SALT LAKE CITY — A deal has been struck on a bill that would dramatically rework how education is funded in Utah.
Locked arm-in-arm at a news conference on Wednesday, political and education leaders announced the agreement.
"Everybody’s going to feel good with what we’ve come up today as kind of this grand agreement to work together and provide consistent and increasing funding for education," said Governor Gary Herbert.
The Utah Education Association, the state's largest teachers union, agreed to join others and back Senate Joint Resolution 9, a proposed constitutional amendment that shifts services for the disabled and children to the income tax, which is currently earmarked exclusively for education. House Speaker Brad Wilson has said it could free up as much as $650 million to pay for other things.
In exchange, lawmakers agreed to do a number of things:
- Put $331 million more into education
- Put $75 million into a rainy day fund for education
- Fund enrollment growth and inflation factors for the first time ever
- Fund the weighted per pupil unit at 6%, a formula used to decide class resources and teacher salaries
"That means we have something we’ve never had before," Sen. Ann Millner, R-Ogden, said of the funding for enrollment growth and inflation. "That funding framework for education that’s predictable."
The entire deal is contingent on Utah voters to approve it in November.

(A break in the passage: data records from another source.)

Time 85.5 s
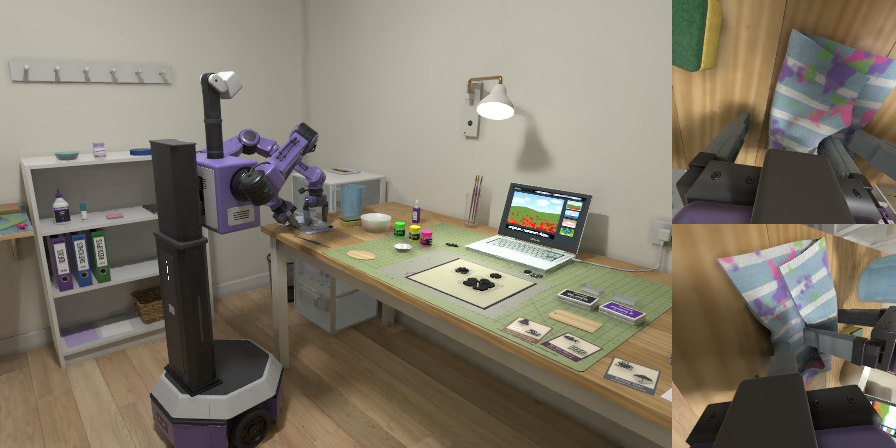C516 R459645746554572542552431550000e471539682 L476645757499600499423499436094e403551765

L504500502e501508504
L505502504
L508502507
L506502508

The deal came together on Wednesday once the UEA agreed to support it alongside the PTA, school boards and superintendents. For UEA President Heidi Matthews, funding the WPU was critical.

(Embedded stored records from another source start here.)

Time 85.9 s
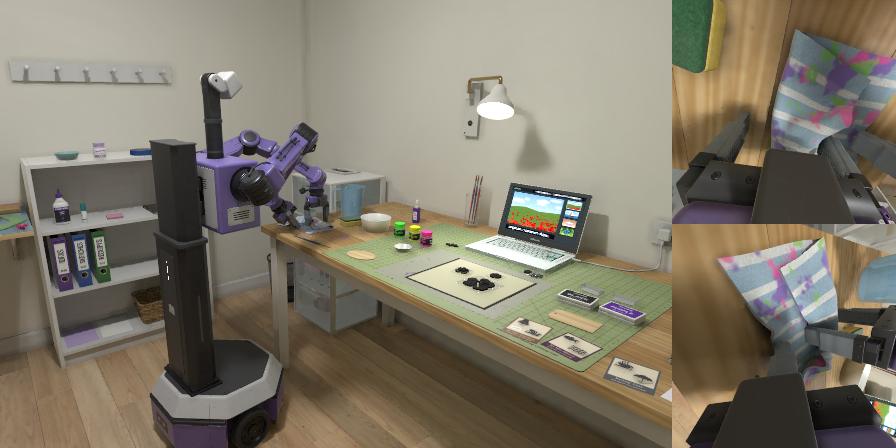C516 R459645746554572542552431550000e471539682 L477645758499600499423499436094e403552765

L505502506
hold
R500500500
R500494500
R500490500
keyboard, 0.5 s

"We said hashtag start with six! And that was a significant statement of goodwill," she said.
The UEA is the state's largest teachers union and a force in Utah politics. Their support for the bill will be critical to getting it past voters in November, if SJR 9 passes the legislature as it is expected to.
The deal earned House Majority Whip Mike Schultz, R-Ogden, a standing ovation as the bill was presented in the legislature. But House Democrats still had concerns.

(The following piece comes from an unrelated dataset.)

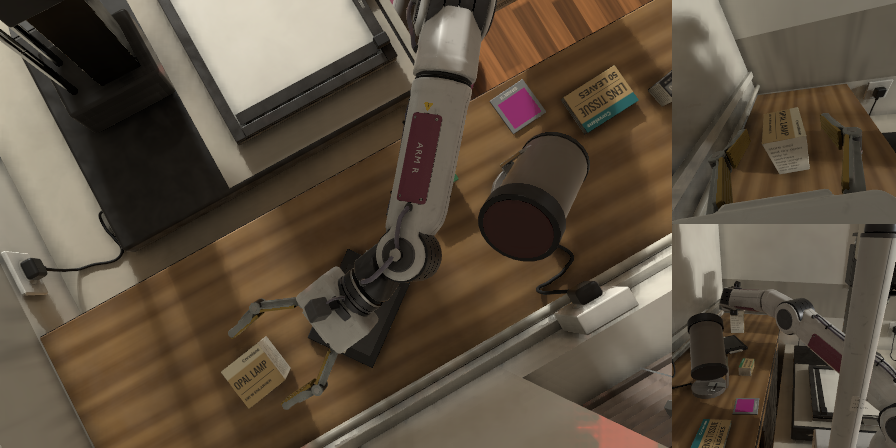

"Now is not the time to raid the education piggy bank for other needs," said Rep. Suzanne Harrison, D-Draper.
But lawmakers insist they will live up to their promise as they put the issue before voters. Late Wednesday, they re-opened their budget to give the WPU funding. The UEA said it would work in good faith with lawmakers on the proposed constitutional amendment -- but Matthews declined to say if she would be voting for it.
"I think the wording of that bill is going to be very important," she told reporters. "So I look forward to the consensus building in the next few months and working on all of that."
Sen. Dan McCay, R-Riverton, the sponsor of the proposed constitutional amendment, said he would work with them.
"It’s never final until it’s on the ballot and the ballots have to be mailed out," he told FOX 13. "So if there’s tweaks, if there are opportunities to make changes to help bring people along, by all means let’s work together."
Utah State Schools Superintendent Sydnee Dickson told FOX 13 she did not believe the deal meant education funding would be raided to pay for other things. She viewed adding services for children and the disabled as something they could deal with.
"There’s this sense that if we open it up to children and those with disabilities that we’re competing for things," she said. "I look at it very differently ,that it’s a holistic way to look at society, we’re part of that."